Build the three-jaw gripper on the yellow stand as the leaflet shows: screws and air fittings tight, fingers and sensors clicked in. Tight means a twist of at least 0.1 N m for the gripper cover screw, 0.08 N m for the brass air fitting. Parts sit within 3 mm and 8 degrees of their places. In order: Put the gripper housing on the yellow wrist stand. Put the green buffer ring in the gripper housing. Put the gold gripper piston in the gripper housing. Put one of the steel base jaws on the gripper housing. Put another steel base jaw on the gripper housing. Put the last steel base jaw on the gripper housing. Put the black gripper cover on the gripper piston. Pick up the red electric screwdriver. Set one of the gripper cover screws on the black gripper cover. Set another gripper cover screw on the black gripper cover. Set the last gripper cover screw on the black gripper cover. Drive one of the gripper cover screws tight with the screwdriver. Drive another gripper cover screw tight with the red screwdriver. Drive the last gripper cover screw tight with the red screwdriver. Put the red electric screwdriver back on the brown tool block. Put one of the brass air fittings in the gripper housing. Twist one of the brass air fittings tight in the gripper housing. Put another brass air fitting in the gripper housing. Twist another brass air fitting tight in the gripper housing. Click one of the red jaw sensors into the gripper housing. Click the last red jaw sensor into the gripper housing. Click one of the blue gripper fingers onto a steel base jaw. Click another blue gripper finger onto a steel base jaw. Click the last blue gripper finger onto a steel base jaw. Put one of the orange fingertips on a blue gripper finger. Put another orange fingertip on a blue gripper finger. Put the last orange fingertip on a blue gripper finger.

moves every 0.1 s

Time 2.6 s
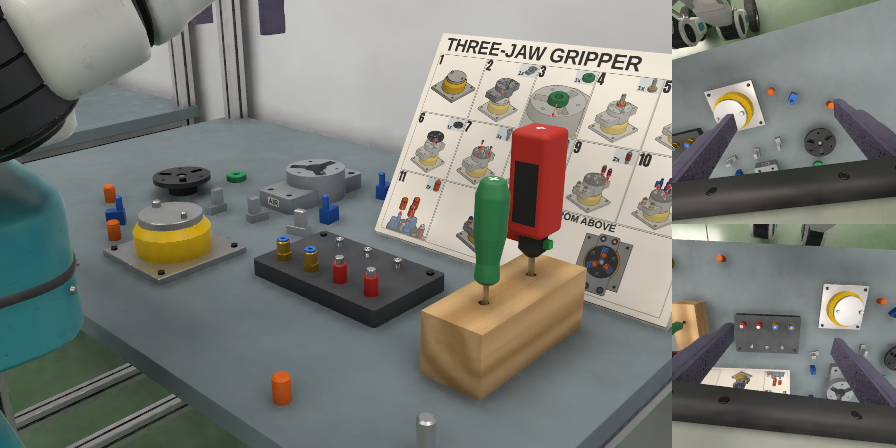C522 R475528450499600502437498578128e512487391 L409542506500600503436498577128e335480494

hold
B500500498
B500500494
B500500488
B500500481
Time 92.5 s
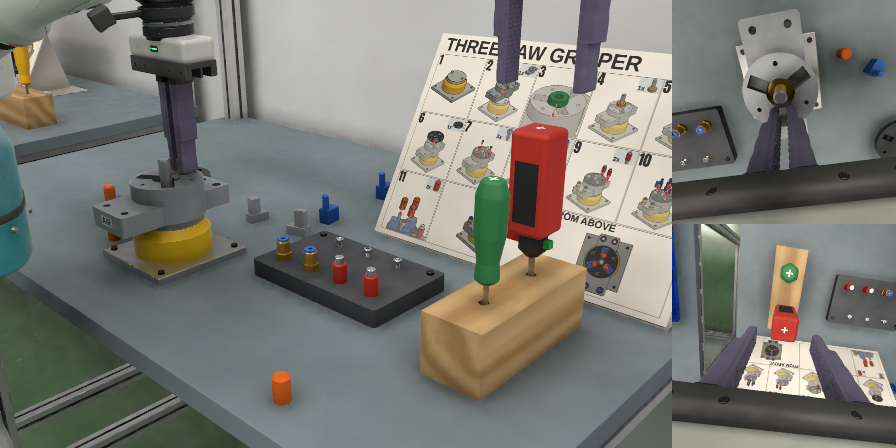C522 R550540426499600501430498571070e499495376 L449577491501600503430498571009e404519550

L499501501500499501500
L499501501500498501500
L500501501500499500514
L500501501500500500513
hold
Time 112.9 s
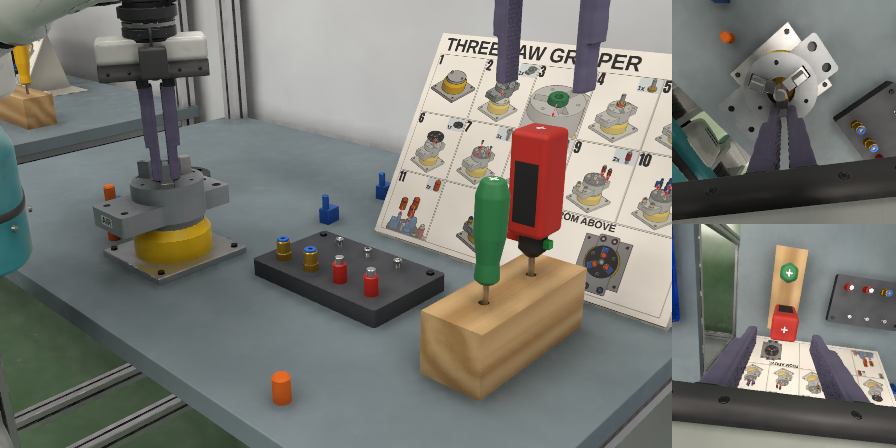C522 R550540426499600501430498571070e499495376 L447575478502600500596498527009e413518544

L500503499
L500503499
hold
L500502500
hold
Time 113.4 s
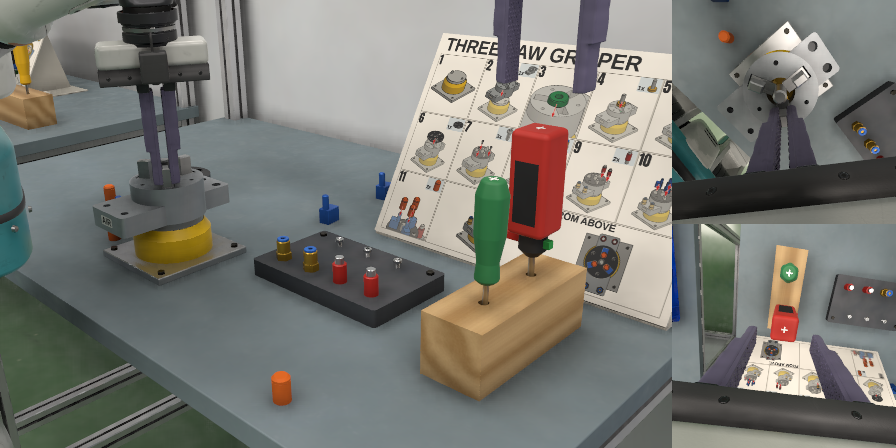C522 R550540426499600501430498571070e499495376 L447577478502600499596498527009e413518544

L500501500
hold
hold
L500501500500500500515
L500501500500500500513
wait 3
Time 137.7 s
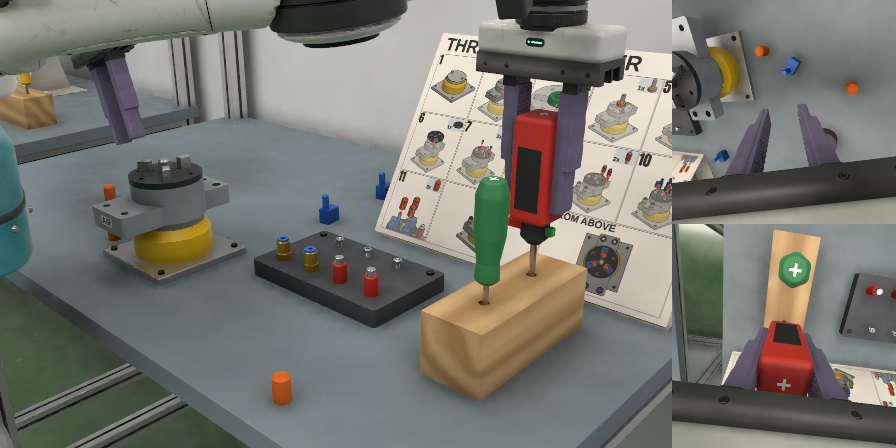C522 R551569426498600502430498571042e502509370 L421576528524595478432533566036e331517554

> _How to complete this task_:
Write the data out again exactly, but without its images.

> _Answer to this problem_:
Build the three-jaw gripper on the yellow stand as the leaflet shows: screws and air fittings tight, fingers and sensors clicked in. Tight means a twist of at least 0.1 N m for the gripper cover screw, 0.08 N m for the brass air fitting. Parts sit within 3 mm and 8 degrees of their places. In order: Put the gripper housing on the yellow wrist stand. Put the green buffer ring in the gripper housing. Put the gold gripper piston in the gripper housing. Put one of the steel base jaws on the gripper housing. Put another steel base jaw on the gripper housing. Put the last steel base jaw on the gripper housing. Put the black gripper cover on the gripper piston. Pick up the red electric screwdriver. Set one of the gripper cover screws on the black gripper cover. Set another gripper cover screw on the black gripper cover. Set the last gripper cover screw on the black gripper cover. Drive one of the gripper cover screws tight with the screwdriver. Drive another gripper cover screw tight with the red screwdriver. Drive the last gripper cover screw tight with the red screwdriver. Put the red electric screwdriver back on the brown tool block. Put one of the brass air fittings in the gripper housing. Twist one of the brass air fittings tight in the gripper housing. Put another brass air fitting in the gripper housing. Twist another brass air fitting tight in the gripper housing. Click one of the red jaw sensors into the gripper housing. Click the last red jaw sensor into the gripper housing. Click one of the blue gripper fingers onto a steel base jaw. Click another blue gripper finger onto a steel base jaw. Click the last blue gripper finger onto a steel base jaw. Put one of the orange fingertips on a blue gripper finger. Put another orange fingertip on a blue gripper finger. Put the last orange fingertip on a blue gripper finger.

moves every 0.1 s

Time 2.6 s
C522 R475528450499600502437498578128e512487391 L409542506500600503436498577128e335480494

hold
B500500498
B500500494
B500500488
B500500481
Time 92.5 s
C522 R550540426499600501430498571070e499495376 L449577491501600503430498571009e404519550

L499501501500499501500
L499501501500498501500
L500501501500499500514
L500501501500500500513
hold
Time 112.9 s
C522 R550540426499600501430498571070e499495376 L447575478502600500596498527009e413518544

L500503499
L500503499
hold
L500502500
hold
Time 113.4 s
C522 R550540426499600501430498571070e499495376 L447577478502600499596498527009e413518544

L500501500
hold
hold
L500501500500500500515
L500501500500500500513
wait 3
Time 137.7 s
C522 R551569426498600502430498571042e502509370 L421576528524595478432533566036e331517554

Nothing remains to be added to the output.